Root causes of adverse events

Forty years ago, getting on board a commercial aircraft was a more risky proposition than it is today and arriving safely at your intended destination was not guaranteed. As the airlines focused on improving their safety record, four reasons emerged as to the root causes of these disasters:

The catalyst event may immediately precede the incident or seem unrelated to it: for example a decision is made to make a component part (e.g. jackscrew assembly) on an aircraft out of two dissimilar metals that will not wear at the same rate as each other (see below).

There are many examples of system faults that cause or contribute to errors and adverse events: scheduling systems that do not allow for adequate rest for personnel, computer systems that flag unimportant information, but fail to alert the physician about an important drug interaction.

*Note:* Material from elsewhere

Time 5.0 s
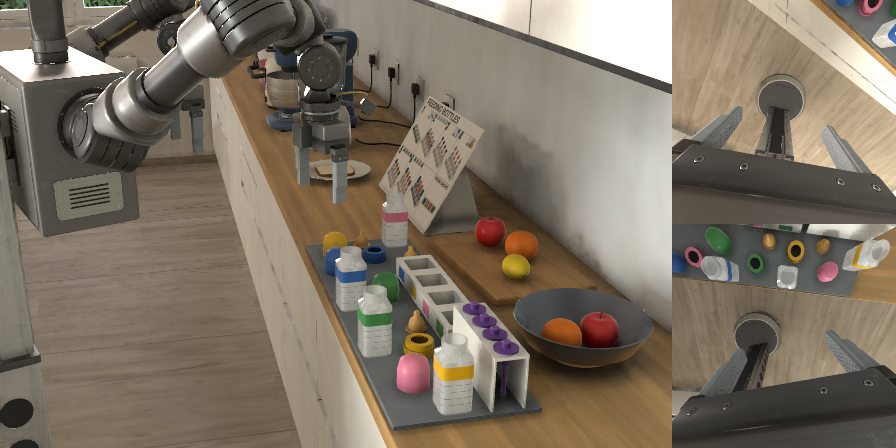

Once the catalyst event has occurred and the system faults have contributed to, rather than mitigated the error, the patient or passengers must now rely on human beings within the system to prevent harm. The greatest tool in aviation and in medicine is situational awareness: the ability to keep the whole picture in focus, to not get so lost in detail that one forgets to fly the plane or to prioritize patient ventilation over achieving tracheal intubation.7

The final cause of an adverse event is human error. It is almost never the only cause and when we focus on ‘who is to blame’ we miss our opportunity to ‘find a system to fix’.

An example from aviation

On 31 January 2000, an Alaska Airlines MD80 departed Puerto Vallarta in Mexico for Seattle, Washington, with a scheduled stop in San Francisco. Sixteen minutes into the flight the autopilot tripped off, indicating a malfunction of the autopilot or flight control system. Investigators later concluded this was due to in-flight failure of the horizontal stabilizer jackscrew and Acme nut thread assembly.

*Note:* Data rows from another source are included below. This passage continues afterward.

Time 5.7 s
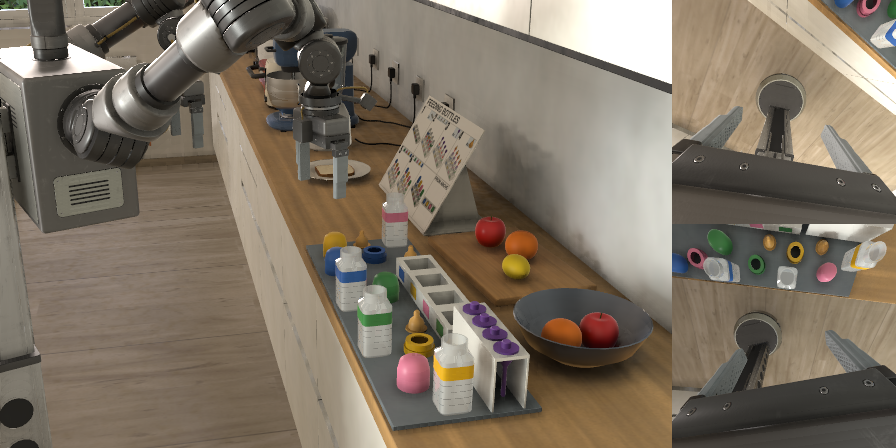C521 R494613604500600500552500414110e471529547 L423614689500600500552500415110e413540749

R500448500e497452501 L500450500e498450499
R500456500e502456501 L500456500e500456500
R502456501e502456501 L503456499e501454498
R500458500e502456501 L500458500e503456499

The Captain was under pressure from the airline dispatcher to return the plane to the USA, so he continued, sometimes exerting as much as 150 pounds of force on the jackscrew assembly in order to maintain control of the aircraft. What the crew did not know was that when the MD 80 was designed, dissimilar metals were used in the construction of the jackscrew assembly. Because this assembly experienced heavy flight loads, the softer metal wore at a greater rate than the harder metal, and so the assembly became loose (Catalyst event).

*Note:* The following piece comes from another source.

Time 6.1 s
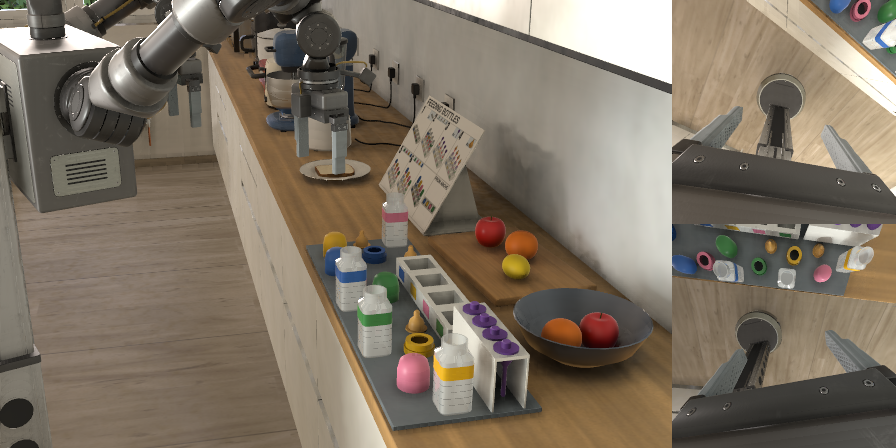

Knowing that this could lead to catastrophic failures, the manufacturer had conducted extensive tests and issued specific procedures for inspection and lubrication of the jackscrew assembly. Other airlines, having complied with the manufacturer’s approved procedures, never experienced such failures. However, because this process was difficult and time-consuming, the airline had received permission from the principal operations inspector, assigned by the Federal Aviation Authority (FAA) to that airline, to inspect at intervals of 2300 hours, instead of the 700 hours recommended by the manufacturer. When the airplane was inspected by maintenance a few days earlier, it was found to be ‘outside of tolerances’, but was overridden by a line supervisor, and the aircraft was placed back into service (System faults).

Within sight of the airport, and after recovering from a dive, the crew discussed the difficulties with maintenance. Unaware of the gravity of the situation, and ignoring the advice of the first officer who was urging him to land immediately, the captain elected to do ‘a little troubleshooting’ (Loss of situational awareness and human error). Two hours and 42 min into the flight, they lost total control of the aircraft, flying it upside down for 70 s before finally plunging into the Pacific Ocean off the coast of California.